讓喬占峰震撼的是方秀蘭運送情報的方式:當時大戰在即,“國軍”在東安城的盤查嚴密,迫使方秀蘭將一個裝有絕密情報的卷軸,藏進了自己的身體。事後,雖然經過搶救方秀蘭保住了性命,但是她的生殖係統卻被嚴重破壞,永遠失去了做母親的權利……

就在昨天下午,青陽市下轄的萊縣縣政府反饋來一個信息:根據材料裏介紹的那些特征,他們在萊縣的大柳村找到了一個“方秀蘭”,此人的年齡和村民們反映的一些基本情況,與材料中所描述的人物相似度極高。

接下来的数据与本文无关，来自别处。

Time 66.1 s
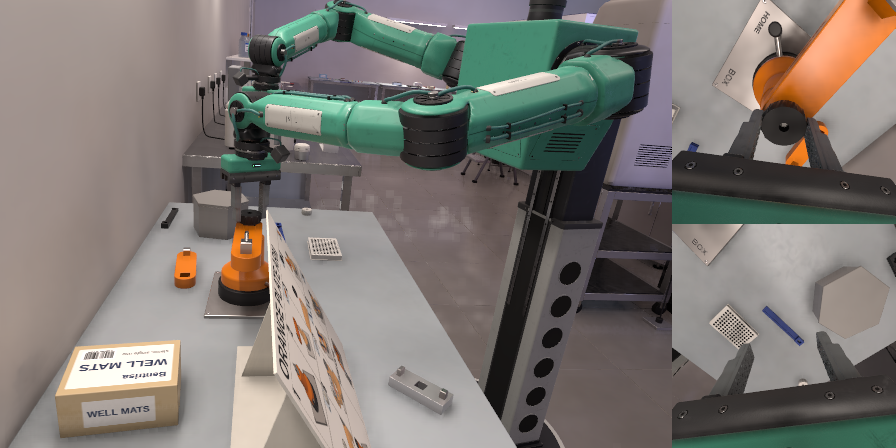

喬占峰當即決定:自己一定要親自前往,去見一見這位共和國的女功臣。

次日上午九點多鍾,三輛吉普車風塵仆仆地開進了萊縣縣委大院。車子剛停穩,便有幾個人匆匆從縣委大樓的台階上迎了下來,看來他們是等候已久了。

秘書小田給喬占峰打開了車門,萊縣負責接待的幾個同誌已經到了車前,其中一人滿麵春風地湊了過來:“喬書記辛苦了,歡迎您到萊縣視察工作!”

此人是萊縣的縣委書記曹大元,喬占峰相當熟悉,他微笑著上前一握手,招呼道:“大家都辛苦了,大周末的也沒讓你們清閑,得罪得罪!”

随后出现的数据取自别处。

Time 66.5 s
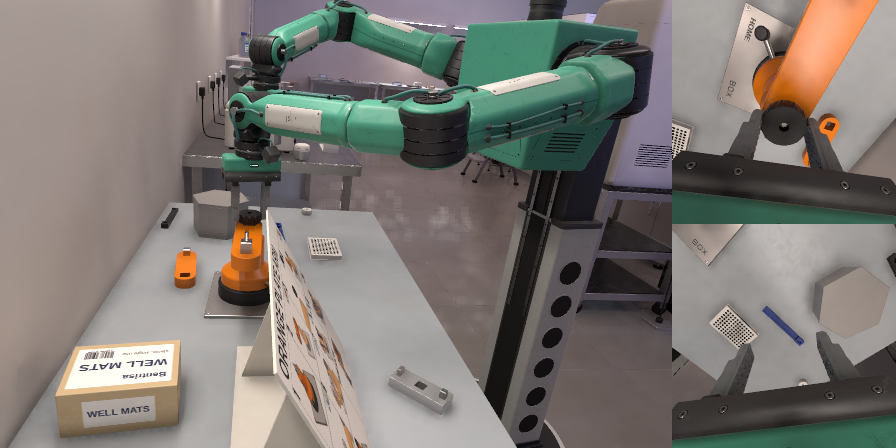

曹大元恭敬地寒暄道:“喬書記,您這不是也沒有休息嗎?”說著,他將身後的幾個人給喬占峰逐一做了介紹,好嘛,萊縣縣委常委的領導班子幾乎都在。喬占峰和幾位逐一握手之後,曹大元請示道:“喬書記,咱們先去會議室喝口水歇歇腳,我們也好向您匯報一下近期的工作。”

喬占峰笑著一擺手,婉拒道:“算了算了,今天我是以個人名義來你們這裏,主要是想拜訪一下‘方秀蘭’同誌,我看匯報就免了吧,你們能先介紹一下方秀蘭同誌現在的情況嗎?”

曹大元趕忙從人群裏叫出一個穿著警服的中年漢子,他介紹道:“喬書記,這是我們縣公安局的馬局長,那份文件傳達到我們這裏之後,我們萊縣縣委高度重視,這件事一直是馬局長在負責調查,他比較了解情況。”

馬局長上前剛要開口,喬占峰抬手看了看手表,商量道:“哎呀,時間也不早了,咱們還是抓緊時間趕過去吧。馬局長,咱們路上邊走邊聊,您看怎麽樣?”

喬占峰讓馬局長上了自己的車,與此同時,萊縣那些幹部的座駕也紛紛來到了縣委的門前。喬占峰猶豫了一下,他轉身對曹大元說道:“老曹啊,咱們今天隻是普通的走訪,又是周末,沒必要耽誤大家的休息時間,我看還是讓大家都散了吧。”

曹大元遲疑了一下,點頭應道:“嗯,也好也好!”

喬占峰臨上車的時候又叮囑了一句:“我這裏有馬局長就行了,老曹啊,你也回去休息吧。”

“啊?!”曹大元上前一把拉住即將閉合的車門,他苦著臉說道:“喬書記,您到我們萊縣視察,總不能連我也轟回去吧?他們回去可以,我這個縣官兒總還是要陪同的嘛!”

喬占峰略一思忖,苦笑著點了點頭……

在路上,馬局長對喬占峰做了匯報:接到縣委的指示之後,他立刻讓縣公安局的戶籍部門普查了有關“馮冠生”和“方秀蘭”的檔案資料。可是很遺憾,像大多數老檔案一樣,由於“文革”時期的動**,萊縣保存的舊戶籍和舊檔案資料很不完整,現有的資料表明,當初確實有這麽兩個人被“下放改造”到了萊縣,後來這兩個人被安排到了萊縣的大柳村。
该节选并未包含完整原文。